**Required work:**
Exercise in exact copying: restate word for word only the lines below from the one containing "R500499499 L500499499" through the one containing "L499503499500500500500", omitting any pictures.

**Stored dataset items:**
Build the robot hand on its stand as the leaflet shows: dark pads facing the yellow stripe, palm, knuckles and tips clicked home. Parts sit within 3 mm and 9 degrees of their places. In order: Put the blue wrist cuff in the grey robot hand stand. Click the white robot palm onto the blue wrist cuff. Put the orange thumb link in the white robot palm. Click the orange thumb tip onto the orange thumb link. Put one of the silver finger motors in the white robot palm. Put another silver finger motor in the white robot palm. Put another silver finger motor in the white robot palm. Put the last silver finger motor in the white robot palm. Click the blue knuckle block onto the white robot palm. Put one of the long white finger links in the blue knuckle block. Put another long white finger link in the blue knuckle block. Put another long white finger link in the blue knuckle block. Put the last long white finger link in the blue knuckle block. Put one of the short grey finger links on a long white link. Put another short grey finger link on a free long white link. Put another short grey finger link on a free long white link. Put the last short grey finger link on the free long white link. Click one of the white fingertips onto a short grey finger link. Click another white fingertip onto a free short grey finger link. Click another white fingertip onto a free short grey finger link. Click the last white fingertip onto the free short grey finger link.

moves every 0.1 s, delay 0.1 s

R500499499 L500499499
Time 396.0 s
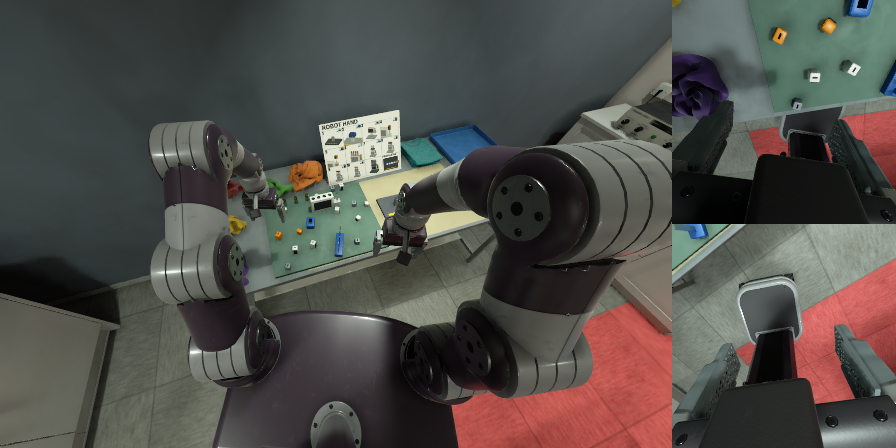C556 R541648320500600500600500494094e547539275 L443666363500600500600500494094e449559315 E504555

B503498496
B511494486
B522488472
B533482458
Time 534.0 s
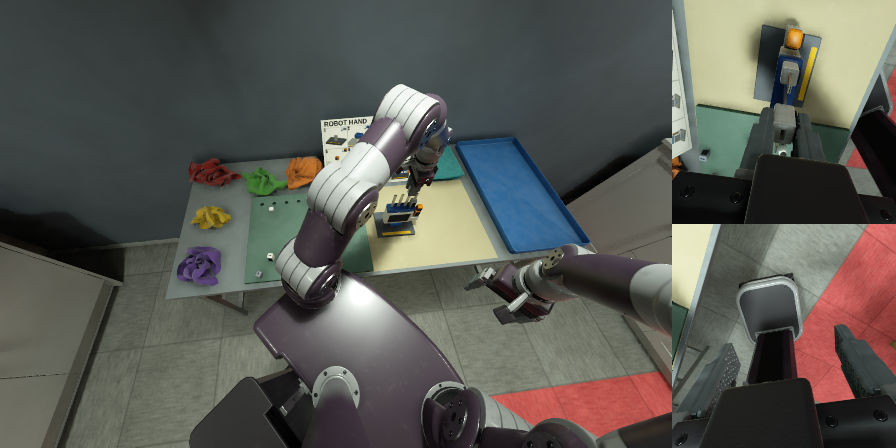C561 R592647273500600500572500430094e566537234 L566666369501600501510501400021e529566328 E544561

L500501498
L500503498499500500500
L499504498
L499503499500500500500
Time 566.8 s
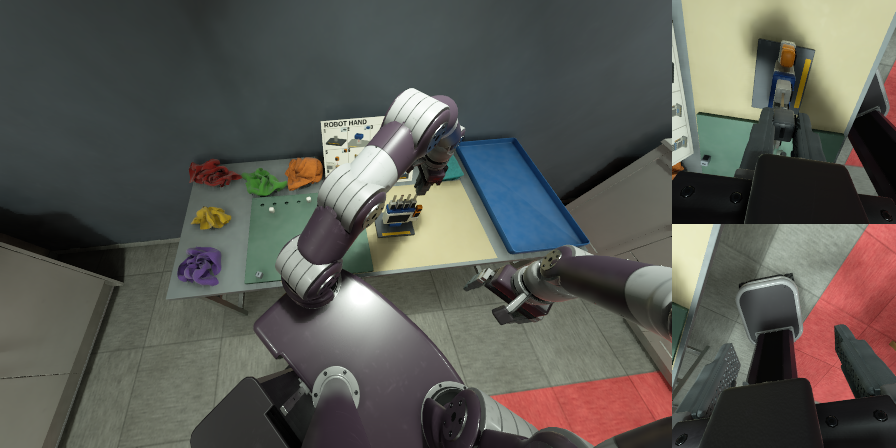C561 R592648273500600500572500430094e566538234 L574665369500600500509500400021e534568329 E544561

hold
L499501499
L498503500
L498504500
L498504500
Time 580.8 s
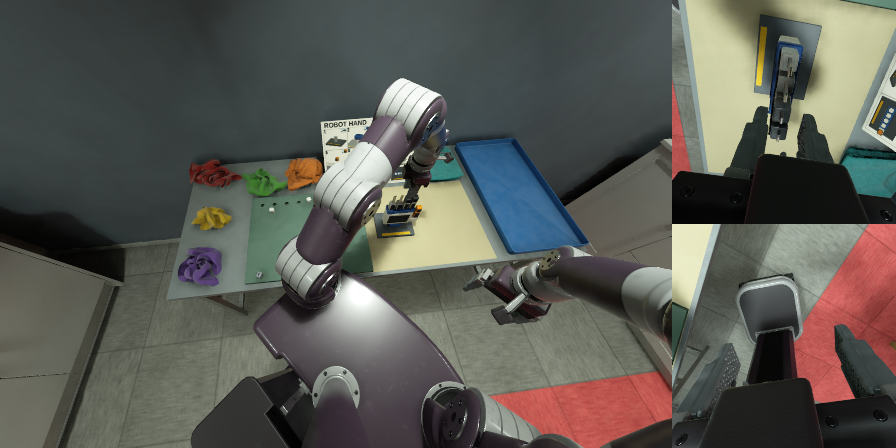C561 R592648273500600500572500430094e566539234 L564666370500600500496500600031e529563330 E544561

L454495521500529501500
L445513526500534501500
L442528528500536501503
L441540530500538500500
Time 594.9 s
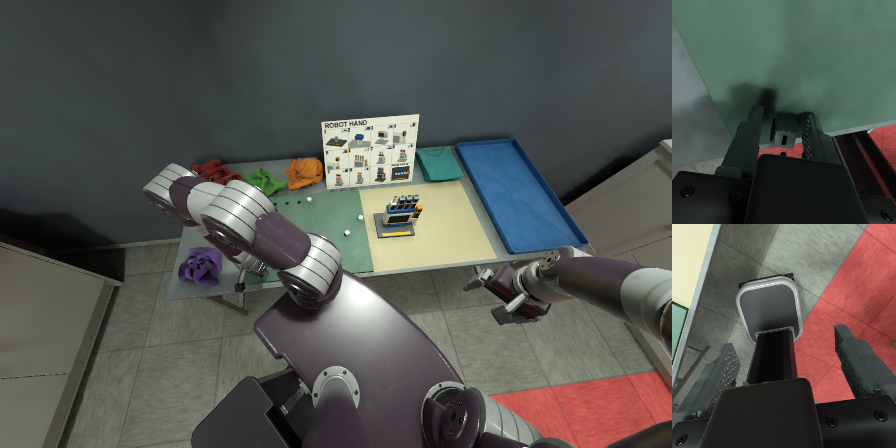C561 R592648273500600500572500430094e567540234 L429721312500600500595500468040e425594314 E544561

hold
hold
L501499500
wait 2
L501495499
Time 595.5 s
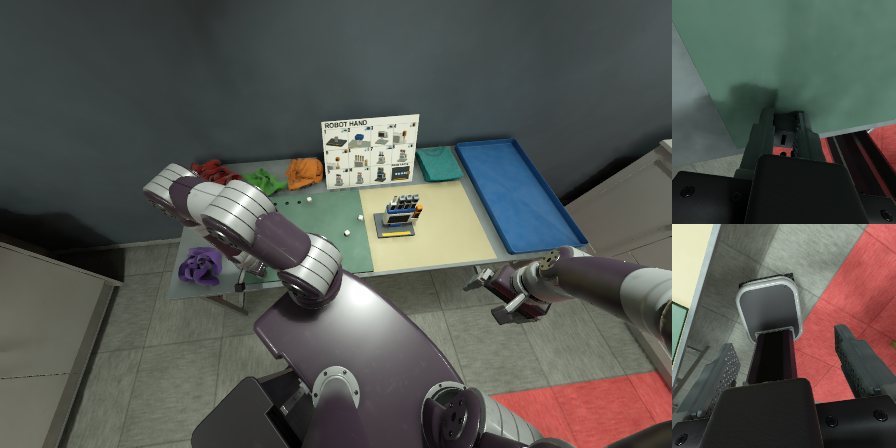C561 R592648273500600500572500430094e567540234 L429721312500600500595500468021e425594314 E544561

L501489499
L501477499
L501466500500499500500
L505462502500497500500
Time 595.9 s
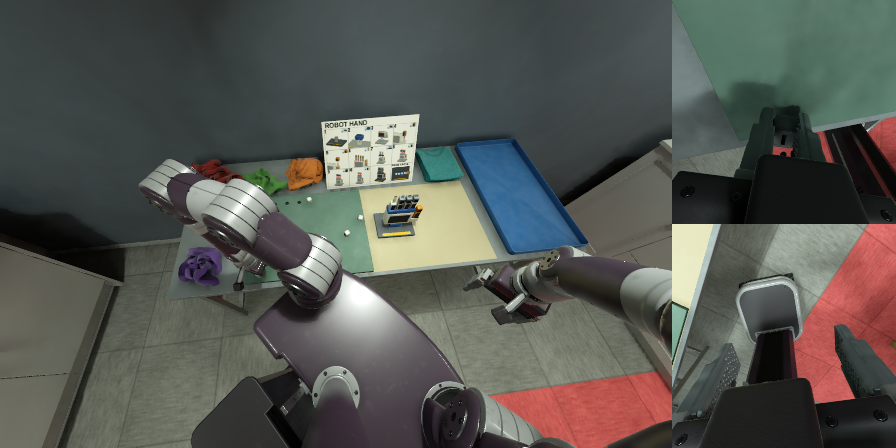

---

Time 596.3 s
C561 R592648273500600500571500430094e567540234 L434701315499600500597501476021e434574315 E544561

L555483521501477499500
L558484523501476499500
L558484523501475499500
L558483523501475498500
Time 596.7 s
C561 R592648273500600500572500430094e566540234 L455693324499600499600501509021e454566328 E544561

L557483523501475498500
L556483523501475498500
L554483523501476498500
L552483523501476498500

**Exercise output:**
R500499499 L500499499
Time 396.0 s
C556 R541648320500600500600500494094e547539275 L443666363500600500600500494094e449559315 E504555

B503498496
B511494486
B522488472
B533482458
Time 534.0 s
C561 R592647273500600500572500430094e566537234 L566666369501600501510501400021e529566328 E544561

L500501498
L500503498499500500500
L499504498
L499503499500500500500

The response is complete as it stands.